Un hombre canoso y educado me detiene en Juncal y Ayacucho para preguntarme, al borde de la angustia: "Fidanza, ¿por qué la sociedad no reacciona?". Me confiesa que a él le resulta intolerable lo que hace y dice la Presidenta, que las cosas marchan mal, que la inflación es desastrosa y la inseguridad, una amenaza cotidiana ante la que se siente indefenso. No entiende la razón de tanta apatía. Yo ensayo una contestación apresurada, tal vez incomprensible para un lego: "Es que no hay «una» sociedad, señor; lo que existe son muchos segmentos, diferenciados por el nivel de educación, la edad, el lugar de residencia de las personas. Lo que a usted le cae mal a otros no les molesta o incluso les parece bien, lo aceptan". El hombre me mira desilusionado, escéptico frente a esa muestra brutal de relativismo. Se despide cabizbajo, sintiéndose abandonado por el sociólogo en el que confiaba. Seguro que lo defraudé, pienso. Y me pongo a elaborar una respuesta que acaso él llegue a leer.
Tierno recreíto visual de temática "diaper poop" (._.?)
La perplejidad ante lo social no es un dato nuevo. Con frecuencia, los individuos, moldeados por sus experiencias y el sentido común, interpretan la esfera pública en términos sencillos, generalizando, omitiendo los matices, considerando irracionales a los que no piensan como ellos. Por eso al transeúnte de Recoleta le resulta difícil entender la indiferencia. Lo que él considera "la sociedad" es en realidad un archipiélago de infinitas islas, donde se hablan lenguajes distintos, se practican costumbres diversas y se cree en dioses muchas veces opuestos a los propios.

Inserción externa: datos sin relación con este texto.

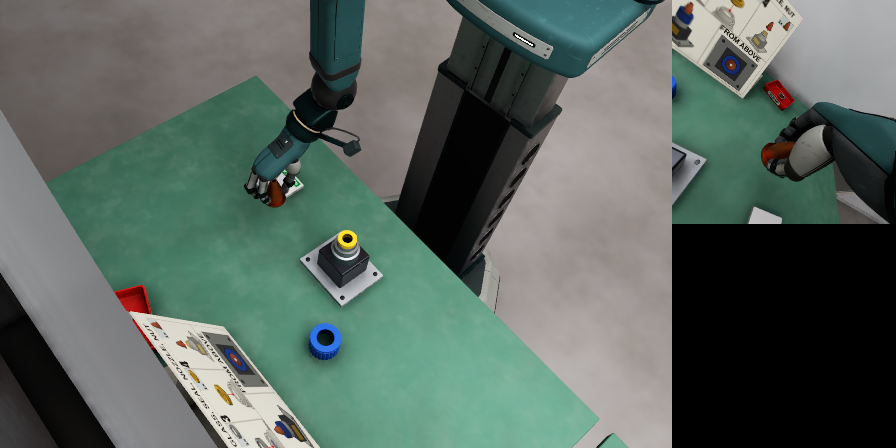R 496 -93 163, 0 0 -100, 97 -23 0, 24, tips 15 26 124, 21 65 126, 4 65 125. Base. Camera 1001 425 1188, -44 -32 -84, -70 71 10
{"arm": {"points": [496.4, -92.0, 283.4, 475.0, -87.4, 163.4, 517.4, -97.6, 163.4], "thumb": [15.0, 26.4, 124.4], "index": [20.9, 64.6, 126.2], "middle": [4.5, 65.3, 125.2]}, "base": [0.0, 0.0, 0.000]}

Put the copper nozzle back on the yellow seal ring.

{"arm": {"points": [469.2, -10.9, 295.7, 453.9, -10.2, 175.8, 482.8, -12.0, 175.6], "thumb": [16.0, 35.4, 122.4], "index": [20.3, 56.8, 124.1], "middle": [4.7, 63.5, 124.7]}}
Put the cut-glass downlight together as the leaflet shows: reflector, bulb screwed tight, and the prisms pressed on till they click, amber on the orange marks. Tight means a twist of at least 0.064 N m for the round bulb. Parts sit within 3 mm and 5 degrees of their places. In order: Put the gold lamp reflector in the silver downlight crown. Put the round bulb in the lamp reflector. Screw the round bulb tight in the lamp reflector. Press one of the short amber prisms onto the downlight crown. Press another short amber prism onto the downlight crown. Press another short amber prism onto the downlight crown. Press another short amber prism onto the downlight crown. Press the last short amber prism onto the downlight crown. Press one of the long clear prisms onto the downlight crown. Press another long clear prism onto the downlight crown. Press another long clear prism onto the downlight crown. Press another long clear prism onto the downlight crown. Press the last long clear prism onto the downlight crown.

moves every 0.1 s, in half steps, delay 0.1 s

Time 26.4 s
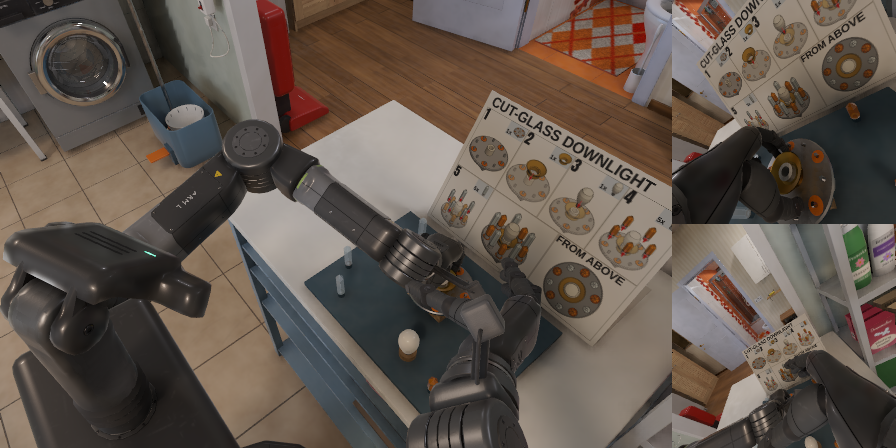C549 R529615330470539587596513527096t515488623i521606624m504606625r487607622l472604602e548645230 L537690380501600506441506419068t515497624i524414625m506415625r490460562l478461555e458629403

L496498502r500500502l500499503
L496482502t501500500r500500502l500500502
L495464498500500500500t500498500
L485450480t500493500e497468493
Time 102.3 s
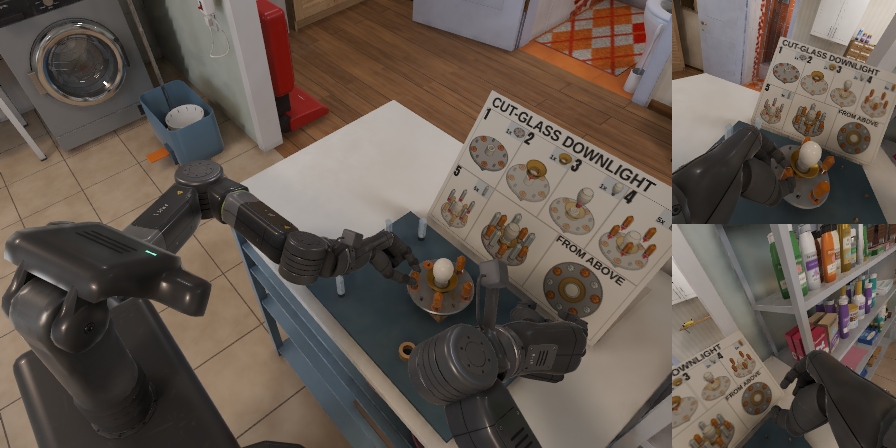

En la Argentina actual, un individuo educado de más de 50 años que vive en la zona norte de la ciudad tiene una visión del país y del Gobierno diametralmente opuesta a la de un joven con estudios primarios, residente en el segundo cinturón del Gran Buenos Aires. El extrañamiento y la frustración del primero ante la decadencia institucional, el embrutecimiento social, la violencia cotidiana, el populismo son sentimientos ausentes en el segundo, que vive otras experiencias, valora oportunidades que antes no tenía, come mejor de lo que comía hace una década.
En medio de esa diversidad extrema, difícil de asimilar, cada uno elabora la cifra de su bienestar relativo. El álgebra de su felicidad o su frustración. La aritmética que explica por qué está conforme o disconforme con el Gobierno. La ciencia política equipara este balance con los fundamentos de la legitimidad; es decir, con las razones por las que los individuos aceptan o rechazan a sus autoridades.
Tal vez más cerca del conformismo que de la conformidad, los que están de acuerdo formulan operaciones de este tipo: trabajo - inseguridad + planes sociales - inflación + mas Fútbol para Todos; otros, los disconformes, anotan, en cambio: auto y plasma nuevos + vacaciones - inseguridad + soberbia presidencial + corrupción. A unos les cierra, a los otros, no. Ésta es una metáfora de la contabilidad personal que determina el voto, remueve o confirma a los líderes, decide la calidad de la clase dirigente de un país. En la Argentina de estos días una mayoría estrecha, en constante disminución, se inclina por el álgebra del conformismo; otros, que cada vez son más, advierten el peligro de una democracia radicalizada que los devore.
Para comprender el conformismo en retirada es preciso volver a la crisis de principio de siglo. Ese despojo colosal quizás explique la blanda y difusa aceptación de un gobierno que dice haber recuperado la política mientras deprecia los bienes y el espacio públicos, tolera y promueve a impresentables, acosa a los que no piensan igual. La aritmética del conformismo, permisiva frente a esas arbitrariedades, es ante todo una certeza material después del horror económico, que el kirchnerismo contribuyó decisivamente a superar. Hay mucha evidencia de fenómenos de este tipo en la historia contemporánea. Se trata de una verdad desafortunada y dolorosa que debe entenderse en Recoleta.
¿Es posible extraer de entre los fragmentos en que estalló la sociedad argentina "un proyecto sugestivo de vida en común", para usar la expresión de Ortega? ¿Puede el conformismo convertirse en consenso?
Difícil saberlo. Un gobierno que deje de dividir a la sociedad, una oposición fuerte, un bienestar económico mesurado y estable podrían ayudar. Son incógnitas de otra aritmética posible, la de un país normal y consistente, al que nunca debemos renunciar.